Jakarta, Goodcar.id — Transformasi industri menuju arah yang lebih hijau kembali digaungkan lewat ajang AIGIS Run 2025. Digelar oleh Kementerian Perindustrian RI, kegiatan ini menjadi bagian dari Annual Industrial Gathering for Industry Sustainability, yang mengusung semangat kolaborasi lintas sektor dalam membangun masa depan berkelanjutan.
Salah satu sorotan utama tahun ini adalah kehadiran JAECOO J7 SHS sebagai lead car, mempertegas langkah serius industri otomotif dalam mendukung mobilitas ramah lingkungan.
Dipilih sebagai mobil utama yang memimpin ribuan pelari, JAECOO J7 SHS menyimpan pesan penting sebagai transisi menuju kendaraan elektrifikasi.
Secara performa, sistem PHEV pada J7 SHS diklaim mampu memberikan akselerasi responsif tanpa mengorbankan efisiensi bahan bakar. Di sisi lain, emisi gas buang yang ditekan seminimal mungkin menjadikannya representasi ideal dari tema AIGIS Run: berlari menuju masa depan yang lebih bersih.
Desain JAECOO J7 SHS tampil maskulin dan modern—karakter yang menggambarkan daya tahan, dinamika, dan determinasi. Ini sejalan dengan karakter para peserta AIGIS Run 2025: aktif, progresif, dan peduli lingkungan. Tidak heran jika J7 SHS dipilih sebagai simbol semangat hijau dalam sektor otomotif nasional.
Menurut Max Zhou, Country Director JAECOO Indonesia, kehadiran JAECOO dalam ajang ini bukan sekadar bentuk partisipasi, melainkan bagian dari komitmen jangka panjang untuk menghadirkan solusi mobilitas berkelanjutan.
“Kehadiran JAECOO J7 SHS sebagai lead car bukan sekadar unjuk teknologi. Ini simbol gaya hidup baru—aktif, efisien, dan sadar lingkungan,” ujar Max Zhou dalam keterangan resmi.
Sebagai merek otomotif global yang sedang membangun jejaknya di Indonesia, JAECOO menunjukkan keseriusannya lewat dukungan terhadap program zero emission yang dicanangkan pemerintah. Partisipasi dalam AIGIS Run 2025 jadi momentum strategis untuk memperkenalkan teknologi PHEV kepada publik yang lebih luas.
Teknologi SHS yang dikembangkan JAECOO dirancang agar pengguna tak perlu berkompromi antara performa dan efisiensi. Dalam mode full EV, J7 SHS bisa berjalan tanpa emisi. Sementara saat dibutuhkan, sistem hybrid-nya bisa memberikan dorongan tenaga ekstra—cocok untuk gaya hidup urban maupun kebutuhan mobilitas jangka menengah.
Harga JAECOO J7 SHS: Tembus Segmen SUV Premium Hybrid
Hingga saat ini, JAECOO J7 SHS memang belum resmi diluncurkan secara komersial di Indonesia.
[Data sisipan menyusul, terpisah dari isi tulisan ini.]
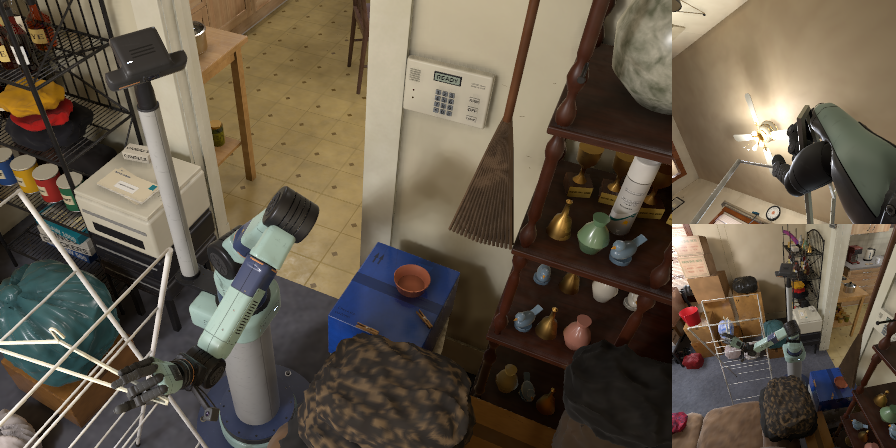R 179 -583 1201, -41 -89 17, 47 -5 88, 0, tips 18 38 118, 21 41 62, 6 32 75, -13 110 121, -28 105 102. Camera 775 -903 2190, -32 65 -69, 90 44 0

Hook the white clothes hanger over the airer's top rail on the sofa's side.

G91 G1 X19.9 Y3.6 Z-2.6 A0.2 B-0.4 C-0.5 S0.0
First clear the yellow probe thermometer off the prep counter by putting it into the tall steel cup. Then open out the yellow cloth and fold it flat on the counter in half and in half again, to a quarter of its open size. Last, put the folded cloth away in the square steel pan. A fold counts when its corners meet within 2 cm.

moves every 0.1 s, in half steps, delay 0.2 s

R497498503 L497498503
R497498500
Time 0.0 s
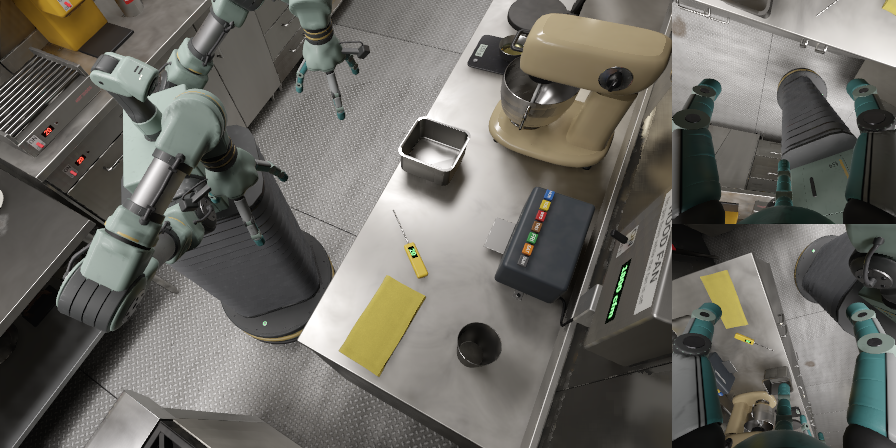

Namun, berdasarkan estimasi pasar dan positioning produk, harga J7 SHS diprediksi akan bermain di kisaran Rp600–700 jutaan. Angka ini menempatkannya di segmen SUV hybrid premium, berhadapan langsung dengan model-model dari Jepang dan Korea Selatan.
Namun berbeda dari kompetitor, JAECOO mengusung pendekatan desain Eropa dengan fitur dan teknologi modern yang dibungkus dalam paket PHEV—bukan mild hybrid.
Jika harga tersebut dikonfirmasi saat peluncuran resmi, maka J7 SHS bisa menjadi salah satu PHEV paling kompetitif di pasar Indonesia, sekaligus mendorong adopsi teknologi elektrifikasi di kalangan masyarakat urban.
AIGIS Run 2025 bukanlah ajang satu-satunya yang diikuti JAECOO. Sebelumnya, rangkaian AIGIS juga menghadirkan kegiatan Green Industry Golf dan Fun Run di Bandung, yang semuanya mengusung nilai keberlanjutan dan kolaborasi industri.